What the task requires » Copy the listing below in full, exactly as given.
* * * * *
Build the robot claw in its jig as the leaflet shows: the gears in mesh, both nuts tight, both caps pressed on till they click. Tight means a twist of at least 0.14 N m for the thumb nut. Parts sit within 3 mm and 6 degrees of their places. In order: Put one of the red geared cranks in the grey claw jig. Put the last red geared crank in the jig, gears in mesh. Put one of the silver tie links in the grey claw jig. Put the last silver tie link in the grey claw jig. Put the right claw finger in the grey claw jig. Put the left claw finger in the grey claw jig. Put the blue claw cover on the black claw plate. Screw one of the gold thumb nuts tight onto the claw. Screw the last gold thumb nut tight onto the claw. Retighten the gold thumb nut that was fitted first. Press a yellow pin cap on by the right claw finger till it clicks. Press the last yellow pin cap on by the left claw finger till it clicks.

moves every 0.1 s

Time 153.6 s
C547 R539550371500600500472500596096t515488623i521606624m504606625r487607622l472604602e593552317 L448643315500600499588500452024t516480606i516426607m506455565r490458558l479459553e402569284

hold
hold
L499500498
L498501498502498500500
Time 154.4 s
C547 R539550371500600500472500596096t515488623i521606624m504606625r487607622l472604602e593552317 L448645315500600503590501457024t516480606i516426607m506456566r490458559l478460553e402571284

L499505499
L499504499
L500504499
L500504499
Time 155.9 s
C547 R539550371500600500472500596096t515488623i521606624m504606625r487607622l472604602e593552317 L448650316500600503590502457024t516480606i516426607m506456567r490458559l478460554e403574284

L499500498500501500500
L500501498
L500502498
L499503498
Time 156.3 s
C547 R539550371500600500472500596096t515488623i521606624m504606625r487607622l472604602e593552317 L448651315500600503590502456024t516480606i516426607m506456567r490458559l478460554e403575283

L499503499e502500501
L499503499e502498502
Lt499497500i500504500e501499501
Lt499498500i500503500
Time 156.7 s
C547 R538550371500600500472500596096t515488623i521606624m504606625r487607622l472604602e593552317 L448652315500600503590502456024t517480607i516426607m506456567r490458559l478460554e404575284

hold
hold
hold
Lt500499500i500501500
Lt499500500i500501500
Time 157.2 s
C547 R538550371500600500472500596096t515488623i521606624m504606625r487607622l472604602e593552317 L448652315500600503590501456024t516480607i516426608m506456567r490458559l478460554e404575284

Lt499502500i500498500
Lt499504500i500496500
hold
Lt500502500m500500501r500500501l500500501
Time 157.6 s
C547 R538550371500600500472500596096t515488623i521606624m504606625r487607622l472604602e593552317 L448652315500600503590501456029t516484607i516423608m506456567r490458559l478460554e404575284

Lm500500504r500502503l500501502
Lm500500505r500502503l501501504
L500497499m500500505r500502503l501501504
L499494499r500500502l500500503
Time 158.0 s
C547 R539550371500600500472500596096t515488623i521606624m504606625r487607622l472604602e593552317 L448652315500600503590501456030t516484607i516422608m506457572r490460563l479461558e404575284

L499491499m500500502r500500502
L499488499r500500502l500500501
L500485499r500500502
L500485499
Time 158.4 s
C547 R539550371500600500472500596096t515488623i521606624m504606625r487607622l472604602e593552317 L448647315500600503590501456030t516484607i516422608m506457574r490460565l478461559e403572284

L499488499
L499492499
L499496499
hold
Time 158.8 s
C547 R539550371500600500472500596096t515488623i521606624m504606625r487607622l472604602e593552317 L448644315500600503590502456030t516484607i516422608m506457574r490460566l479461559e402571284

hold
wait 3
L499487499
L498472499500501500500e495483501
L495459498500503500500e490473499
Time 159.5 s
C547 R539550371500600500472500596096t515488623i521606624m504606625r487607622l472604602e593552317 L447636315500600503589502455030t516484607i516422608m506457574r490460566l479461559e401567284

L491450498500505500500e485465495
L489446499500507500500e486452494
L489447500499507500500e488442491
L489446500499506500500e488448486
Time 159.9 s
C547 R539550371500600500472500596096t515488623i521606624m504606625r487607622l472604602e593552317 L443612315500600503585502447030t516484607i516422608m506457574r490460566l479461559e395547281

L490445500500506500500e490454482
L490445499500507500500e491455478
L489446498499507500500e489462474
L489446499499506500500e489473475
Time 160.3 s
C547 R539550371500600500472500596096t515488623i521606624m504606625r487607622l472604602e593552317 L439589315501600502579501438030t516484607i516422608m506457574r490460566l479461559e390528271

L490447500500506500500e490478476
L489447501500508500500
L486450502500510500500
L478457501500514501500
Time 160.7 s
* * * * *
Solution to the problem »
Build the robot claw in its jig as the leaflet shows: the gears in mesh, both nuts tight, both caps pressed on till they click. Tight means a twist of at least 0.14 N m for the thumb nut. Parts sit within 3 mm and 6 degrees of their places. In order: Put one of the red geared cranks in the grey claw jig. Put the last red geared crank in the jig, gears in mesh. Put one of the silver tie links in the grey claw jig. Put the last silver tie link in the grey claw jig. Put the right claw finger in the grey claw jig. Put the left claw finger in the grey claw jig. Put the blue claw cover on the black claw plate. Screw one of the gold thumb nuts tight onto the claw. Screw the last gold thumb nut tight onto the claw. Retighten the gold thumb nut that was fitted first. Press a yellow pin cap on by the right claw finger till it clicks. Press the last yellow pin cap on by the left claw finger till it clicks.

moves every 0.1 s

Time 153.6 s
C547 R539550371500600500472500596096t515488623i521606624m504606625r487607622l472604602e593552317 L448643315500600499588500452024t516480606i516426607m506455565r490458558l479459553e402569284

hold
hold
L499500498
L498501498502498500500
Time 154.4 s
C547 R539550371500600500472500596096t515488623i521606624m504606625r487607622l472604602e593552317 L448645315500600503590501457024t516480606i516426607m506456566r490458559l478460553e402571284

L499505499
L499504499
L500504499
L500504499
Time 155.9 s
C547 R539550371500600500472500596096t515488623i521606624m504606625r487607622l472604602e593552317 L448650316500600503590502457024t516480606i516426607m506456567r490458559l478460554e403574284

L499500498500501500500
L500501498
L500502498
L499503498
Time 156.3 s
C547 R539550371500600500472500596096t515488623i521606624m504606625r487607622l472604602e593552317 L448651315500600503590502456024t516480606i516426607m506456567r490458559l478460554e403575283

L499503499e502500501
L499503499e502498502
Lt499497500i500504500e501499501
Lt499498500i500503500
Time 156.7 s
C547 R538550371500600500472500596096t515488623i521606624m504606625r487607622l472604602e593552317 L448652315500600503590502456024t517480607i516426607m506456567r490458559l478460554e404575284

hold
hold
hold
Lt500499500i500501500
Lt499500500i500501500
Time 157.2 s
C547 R538550371500600500472500596096t515488623i521606624m504606625r487607622l472604602e593552317 L448652315500600503590501456024t516480607i516426608m506456567r490458559l478460554e404575284

Lt499502500i500498500
Lt499504500i500496500
hold
Lt500502500m500500501r500500501l500500501
Time 157.6 s
C547 R538550371500600500472500596096t515488623i521606624m504606625r487607622l472604602e593552317 L448652315500600503590501456029t516484607i516423608m506456567r490458559l478460554e404575284

Lm500500504r500502503l500501502
Lm500500505r500502503l501501504
L500497499m500500505r500502503l501501504
L499494499r500500502l500500503
Time 158.0 s
C547 R539550371500600500472500596096t515488623i521606624m504606625r487607622l472604602e593552317 L448652315500600503590501456030t516484607i516422608m506457572r490460563l479461558e404575284

L499491499m500500502r500500502
L499488499r500500502l500500501
L500485499r500500502
L500485499
Time 158.4 s
C547 R539550371500600500472500596096t515488623i521606624m504606625r487607622l472604602e593552317 L448647315500600503590501456030t516484607i516422608m506457574r490460565l478461559e403572284

L499488499
L499492499
L499496499
hold
Time 158.8 s
C547 R539550371500600500472500596096t515488623i521606624m504606625r487607622l472604602e593552317 L448644315500600503590502456030t516484607i516422608m506457574r490460566l479461559e402571284

hold
wait 3
L499487499
L498472499500501500500e495483501
L495459498500503500500e490473499
Time 159.5 s
C547 R539550371500600500472500596096t515488623i521606624m504606625r487607622l472604602e593552317 L447636315500600503589502455030t516484607i516422608m506457574r490460566l479461559e401567284

L491450498500505500500e485465495
L489446499500507500500e486452494
L489447500499507500500e488442491
L489446500499506500500e488448486
Time 159.9 s
C547 R539550371500600500472500596096t515488623i521606624m504606625r487607622l472604602e593552317 L443612315500600503585502447030t516484607i516422608m506457574r490460566l479461559e395547281

L490445500500506500500e490454482
L490445499500507500500e491455478
L489446498499507500500e489462474
L489446499499506500500e489473475
Time 160.3 s
C547 R539550371500600500472500596096t515488623i521606624m504606625r487607622l472604602e593552317 L439589315501600502579501438030t516484607i516422608m506457574r490460566l479461559e390528271

L490447500500506500500e490478476
L489447501500508500500
L486450502500510500500
L478457501500514501500
Time 160.7 s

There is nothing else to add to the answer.